Proof assistant code is high reliability, there is no room to fudge it. This is ...

UltraSane · 2025-08-03T08:05:16 1754208316

Actually automated theorem provers like Lean are the PERFECT use for LLMs because you can instantly determine if the proof it generated is correct.

markusde · 2025-08-04T00:16:18 1754266578

Proofs, sure, but not definitions. A human needs to be sure that the definitions align with that they expect. Unfortunately, humans generating correct definitions and LLM's generating correct proofs are not independent problems.

wizzwizz4 · 2025-08-03T14:32:12 1754231532

Actually, some proofs take longer for the computer to verify than for a human (even an unskilled typist) to type out. Several hours to evaluate a two-page document isn't unusual. (I prefer to write optimised proofs, but it can take me weeks to find the correct abstractions for that.)

UltraSane · 2025-08-03T15:27:06 1754234826

Are you talking about Lean 4? Lean 4 is usually pretty fast at verifying proofs and most proofs are created in interactive mode so are checked as they are typed.

A "two-page document" (perhaps 200-300 lines of code) would typically check in a matter of seconds to, at most, a few minutes. If it took hours, it would mean the file contains a pathological case that a developer would be expected to identify and fix. It is absolutely not a normal or "not unusual" occurrence.

wizzwizz4 · 2025-08-04T10:04:53 1754301893

Steps to reproduce:

1. Load a complex data structure, e.g. from JSON. (I do not consider typing out the JSON to be part of the human's job.)

2. Process the data, using the magic of functional programming. (Performance? What's that? Performance is not a priority.)

3. Add some helpful lemmas.

4. Prove the data processing stage was correct… but proving this in general is haaaard, so just make automation that's capable of proving it for most cases… eventually.

5. Great! It takes 3 minutes to run on my tiny examples. Now run it on the real data.

And that's where hours come from!

UltraSane · 2025-08-05T01:49:30 1754358570

This is NOT what Lean 4 is designed to do. You seem to be using Lean 4 for what TLA+ is much better suited for.

wizzwizz4 · 2025-08-06T22:33:47 1754519627

If it is not suitable for programming, then it should not be branded as a programming language. Heck, its homepage says:

> Lean's metaprogramming capabilities enable users to extend the language with domain-specific notations and new proof automation techniques.

griffzhowl · 2025-08-03T11:35:32 1754220932

The problem is if they don't produce any correct ones then that doesn't matter

adastra22 · 2025-08-03T06:36:36 1754202996

Why?
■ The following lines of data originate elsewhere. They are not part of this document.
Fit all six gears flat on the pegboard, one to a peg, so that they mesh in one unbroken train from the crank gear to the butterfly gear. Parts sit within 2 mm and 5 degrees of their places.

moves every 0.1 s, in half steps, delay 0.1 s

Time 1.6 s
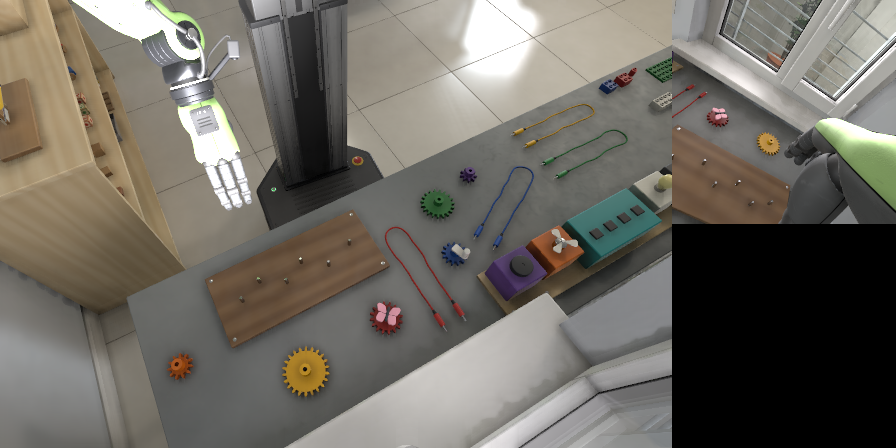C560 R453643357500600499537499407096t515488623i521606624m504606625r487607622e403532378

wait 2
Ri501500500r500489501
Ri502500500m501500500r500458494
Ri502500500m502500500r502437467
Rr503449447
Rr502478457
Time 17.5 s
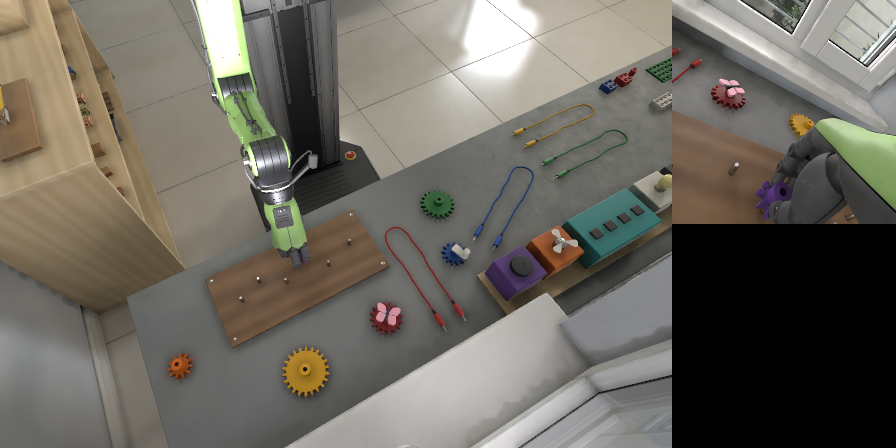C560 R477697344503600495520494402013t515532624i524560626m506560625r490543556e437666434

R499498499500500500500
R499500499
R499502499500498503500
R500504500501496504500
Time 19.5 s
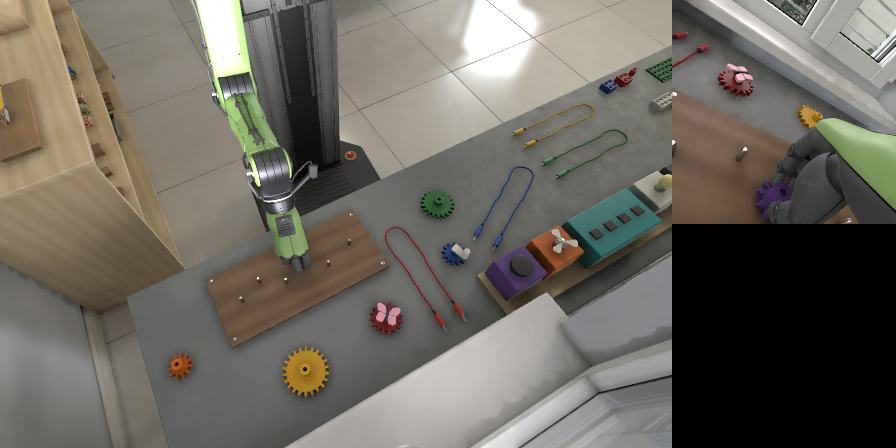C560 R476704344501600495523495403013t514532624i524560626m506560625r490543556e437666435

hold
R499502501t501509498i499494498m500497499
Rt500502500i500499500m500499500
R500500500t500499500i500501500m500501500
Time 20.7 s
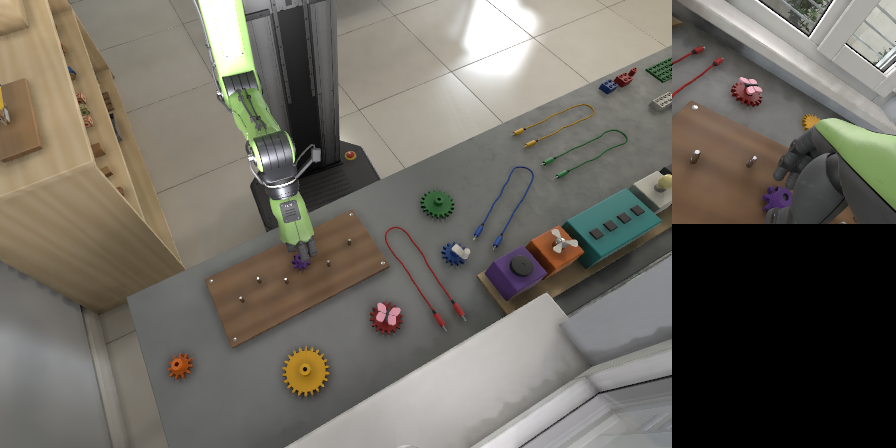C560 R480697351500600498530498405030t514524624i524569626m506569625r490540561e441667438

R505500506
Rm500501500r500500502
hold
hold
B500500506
Coding assistants tend to do even better in contexts where they have tools like type checkers and linters to verify their implementations. This area seems actually uniquely well suited to LLM usage.

rocqua · 2025-08-03T06:54:08 1754204048

When I asked experts on formal proofs a year ago, their intuition was that there isn't enough formal proofs out there for LLMs to be very good at the syntax.

It's, as far as I know, quite hard to teach an LLM things it doesn't know.

UltraSane · 2025-08-03T08:06:02 1754208362

He is right and it doesn't matter because you can instantly tell if the proof the LLM generates is true or not.

kmill · 2025-08-03T17:15:26 1754241326

I see people on Zulip using Copilot to write Lean proofs, and they have some success, but the quality is really bad right now, creating long, unmaintainable proofs. New users get stuck, thinking they're 90% of the way to the end, but really the whole thing probably should be scrapped and they should start over.

It's a bit frustrating because, before Copilot, new users would come with proofs and you could spend some time helping them write better proofs and they'd learn things and gain skills, but now it's not clear that this is time well spent on my part. Copilot is not going to learn from my feedback.